Two of the most variable brown dwarfs are the T-dwarfs Luhman 16B, showing a variation up to 20% and 2MASS J2139+02, which varies with an amplitude as high as 26%. T-dwarfs, especially young early-type T-dwarfs are often variable. The variability has been connected to the presence of clouds, but other explanations were proposed, such as hot spots and aurorae. These early T-dwarfs are thought to have an iron cloud deck and a patchy silicate cloud layer on top of it. The silicate clouds are thought to dissipate near the L/T transition, resulting into the patchy silicate cloud layer and high amplitude variability for late L and early T dwarfs. The disruption of clouds make deeper layers accessible for observations. These deeper layers are warmer and contain FeH. This explains the reappearance and strengthening of FeH and the blue near-infrared color for early to mid T-dwarfs. Late T-dwarfs should also have cloud layers made of chromium, potassium chloride and different sulfides. These cloud layers are thin and exist above the silicate clouds. A few late T-dwarfs are known to be variable, such as Ross 458C (T8), WISE 0458+6434 (T8.5), and 2MASS J09393548-2448279 (T8).

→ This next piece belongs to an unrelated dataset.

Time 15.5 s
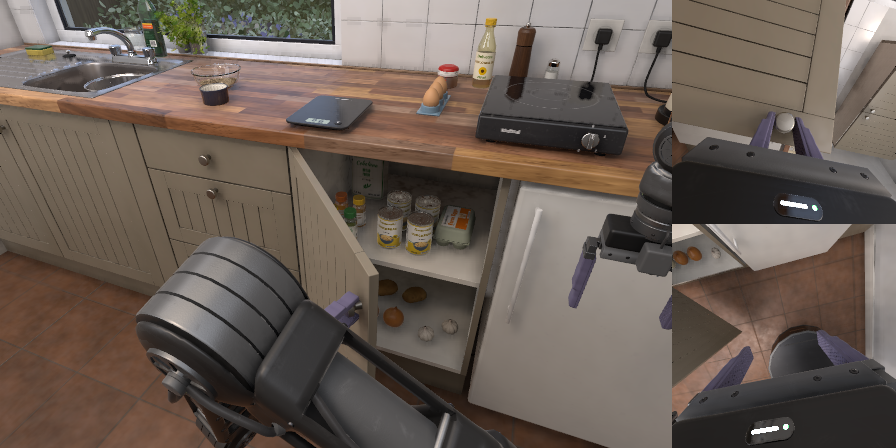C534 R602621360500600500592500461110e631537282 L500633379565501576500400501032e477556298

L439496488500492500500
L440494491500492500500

| Subtype | Approx. Temperature (K) | Key Spectral Features and clouds | Notes |
| T0–T1 | ~1300–1200 | Weak methane (CH_{4}) in H-band; water vapor (H_{2}O) begins to appear | Transition from L dwarfs; cloud disruption begins |
| T2–T3 | ~1200–1100 | Stronger CH_{4} and H_{2}O absorption; FeH may reappear Patchy silicate clouds; variable brightness |
| T4–T5 | ~1100–1000 | Deep CH_{4} bands in H and K bands; Na and K broaden Often used as benchmarks for mid-T dwarfs |
| T6–T7 | ~1000–800 | Very strong CH_{4} and H_{2}O; NH_{3} begins to appear Cooler atmospheres; less cloud cover |
| T8–T9 | ~800–500 | Deep CH_{4}, H_{2}O, NH_{3}; CO_{2} and H_{2}S may appear Transition to Y dwarfs; very faint in infrared |

== Magnetic field and aurorae ==
The first T-dwarf detected in radio emission was 2MASS J1047+21 (T6.5), which was discovered with the Arecibo radio telescope. Since then several other T-dwarfs with radio emission were discovered, including the planetary-mass object SIMP J013656.5+093347 (T2.5) and the discovery of the T-dwarf BDR J1750+3809 with the help of radio emission. The coldest T-dwarf with a radio emission is WISEPA J062309.94-045624.6 (T8). Radio emission in T-dwarfs is thought to be generated by an aurora, similar to late L-dwarfs. Additionally H-alpha emission is often connected to radio emission in L4-T8 dwarfs and is thought to come from aurorae. 2MASS 1237+6526 (T6.5) is an unusual strong H-alpha emitting T-dwarf that was discovered in 2000. It was theorized that the H-alpha emission, UV emission and radio emission come either from a cold companion (1-2.8 ; <500 K) or from an aurora.

== Binaries ==
Late T dwarf binaries are less common than L-type binaries. Only 8±6% systems with a T5–Y0 primary are binaries and these systems usually have a separation of a few astronomical units (AU). One well-known T dwarf binary is Epsilon Indi B. This binary consists of a T1 and a T6 dwarf that orbit each other with a separation of 2.65 AU. T dwarf triple systems also exist, with 2M0838+15 being the first fully resolved triple T dwarf that was discovered.